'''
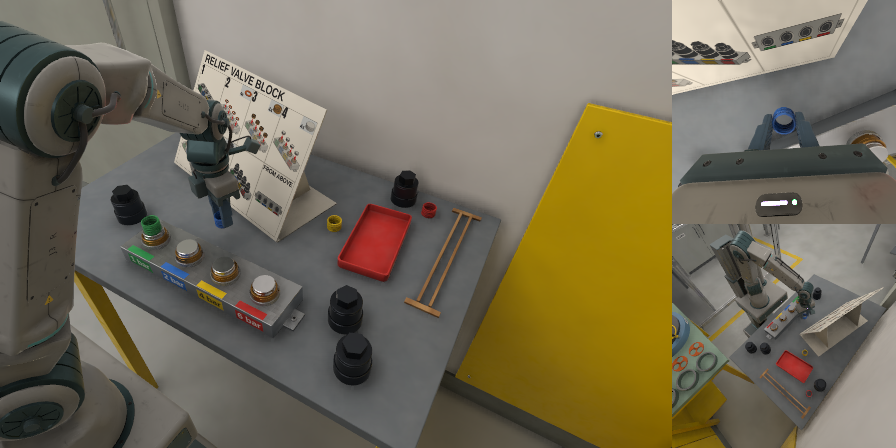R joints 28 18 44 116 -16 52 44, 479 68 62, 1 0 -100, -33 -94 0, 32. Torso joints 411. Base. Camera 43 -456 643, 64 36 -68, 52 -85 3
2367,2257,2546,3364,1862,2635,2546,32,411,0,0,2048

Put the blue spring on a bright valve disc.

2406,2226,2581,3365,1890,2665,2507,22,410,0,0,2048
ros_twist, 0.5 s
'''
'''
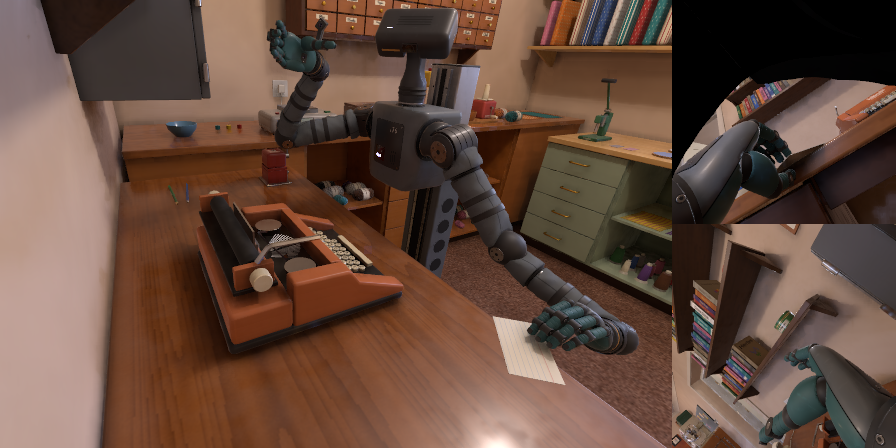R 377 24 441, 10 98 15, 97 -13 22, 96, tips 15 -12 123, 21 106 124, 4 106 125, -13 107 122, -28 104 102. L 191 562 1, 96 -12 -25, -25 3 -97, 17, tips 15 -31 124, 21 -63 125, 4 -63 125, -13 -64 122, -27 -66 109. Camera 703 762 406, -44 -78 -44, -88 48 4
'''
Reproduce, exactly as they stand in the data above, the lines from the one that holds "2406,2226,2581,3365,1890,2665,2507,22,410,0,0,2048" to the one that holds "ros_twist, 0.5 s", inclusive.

2406,2226,2581,3365,1890,2665,2507,22,410,0,0,2048
ros_twist, 0.5 s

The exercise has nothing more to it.